I cannot say that, in point of prudence, there was much to recommend this marriage. Perhaps a wise and kind father would have given it as decided a negative as Mark Shadwell did. But wild lamentations, in which romantic old Barbara joined, and profound dejection followed. Mark, however, was clear and peremptory, and in a very short time an idea entered his mind, which quite sealed his determination upon this point.
Weeks passed, and Miss Marlyn still lingered on. It was not her doing, neither was it owing to any indecision on the part of Mrs. Shadwell. When the day appointed for Miss Marlyn’s departure had nearly come, Mark told his wife that he had been disappointed in money, and that the simple, vulgar truth was that he could not pay Miss Marlyn, and she must wait a week or two longer. “You must tell her when she’s to go, Amy,” he said. But Amy entreated him to undertake that task himself; and as he secretly wished to take it out of his wife’s hands, he did consent to do so.
Miss Agnes Marlyn consented to remain a little longer at Raby, to old Wyndle’s loud discontent, and poor Mrs. Shadwell’s secret anxiety.
In old Raby church, when Rachel and Miss Marlyn attended morning service there on th
e Sunday following, they saw a young gentleman in solitary occupation of the square pew next theirs. His get-up was unexceptionable, and he was undoubtedly good looking, with something of the interesting air and languor of an invalid.
Very soft, large eyes, a delicately-formed nose, rather high, pale, gentle, handsome face; rich, silken, wavy, brown hair, and a decidedly elegant exterior, could not fail to excite a gentle curiosity in young ladies so near, — even in church.

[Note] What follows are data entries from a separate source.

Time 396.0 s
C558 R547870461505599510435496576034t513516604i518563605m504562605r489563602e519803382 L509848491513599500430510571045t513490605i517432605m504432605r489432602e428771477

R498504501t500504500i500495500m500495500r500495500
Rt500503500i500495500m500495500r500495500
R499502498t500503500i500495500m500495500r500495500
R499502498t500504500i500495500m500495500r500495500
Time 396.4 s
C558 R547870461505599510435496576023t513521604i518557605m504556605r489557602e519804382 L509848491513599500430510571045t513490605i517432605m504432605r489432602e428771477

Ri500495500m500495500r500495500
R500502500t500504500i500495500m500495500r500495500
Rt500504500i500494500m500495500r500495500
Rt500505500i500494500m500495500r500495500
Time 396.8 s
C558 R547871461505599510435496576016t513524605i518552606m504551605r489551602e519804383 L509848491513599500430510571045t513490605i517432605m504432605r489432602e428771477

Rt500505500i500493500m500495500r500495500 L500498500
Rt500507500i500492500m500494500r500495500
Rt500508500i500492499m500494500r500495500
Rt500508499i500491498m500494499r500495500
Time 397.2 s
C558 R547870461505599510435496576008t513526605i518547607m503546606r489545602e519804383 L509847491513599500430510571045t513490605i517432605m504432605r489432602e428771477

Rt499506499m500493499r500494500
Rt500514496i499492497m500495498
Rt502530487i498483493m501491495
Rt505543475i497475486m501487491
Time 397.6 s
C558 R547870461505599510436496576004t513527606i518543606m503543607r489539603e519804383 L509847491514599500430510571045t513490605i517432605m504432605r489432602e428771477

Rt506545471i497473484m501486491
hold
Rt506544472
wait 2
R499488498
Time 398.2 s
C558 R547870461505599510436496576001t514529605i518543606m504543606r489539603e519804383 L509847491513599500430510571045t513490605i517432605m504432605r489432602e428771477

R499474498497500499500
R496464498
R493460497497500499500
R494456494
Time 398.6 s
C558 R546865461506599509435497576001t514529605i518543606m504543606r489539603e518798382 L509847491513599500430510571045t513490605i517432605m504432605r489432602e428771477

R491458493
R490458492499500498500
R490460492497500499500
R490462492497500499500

Rachel had rallied since the occurrence I have last described. The cheerful support of Miss Barbara, most generous of matchmakers, and the romantic sympathies of Mrs. Shadwell, were all in favour of Charles Mordant, and Rachel was persuaded by these ministering spirits that the opposition of her father was simply one of those jolts and hitches in the path of true love which uniformly turn up and uniformly disappear. She was by no means, therefore, in that state of interesting apathy, begotten of despair, which refuses to take note of the outer world, And she did speculate a little like Miss Marlyn, when she ought to have been better employed, about this stranger.
There is in Raby, as everybody knows who has ever dipped into a book on the mineral waters of England, a well, known as the Raby Spa, whose peculiar virtues attract generally some four or five visitors at a time, during the summer months, to the inn, or, as we now term it, the hotel, of that quiet and quaint little town. Whenever a stranger, above the level of a religious missionary or a prosperous farmer, appears in the church of Raby, he is assumed to be, and pretty uniformly rightly, a flying visitor to “the Spa.”
The stranger stole a few of those very quiet and cautious glances, which a well-bred man, leaning over the side of a pew and at his devotions, will permit himself in such a case.
The young ladies were delayed some ten minutes at old Mrs. Ford’s cottage, and, having visited the sick, they drove home.
As they drove up the avenue, whom should they pass but the interesting stranger.
“There he is again, Rachel!” said Miss Marlyn. “I suppose he has got leave to walk over the place.”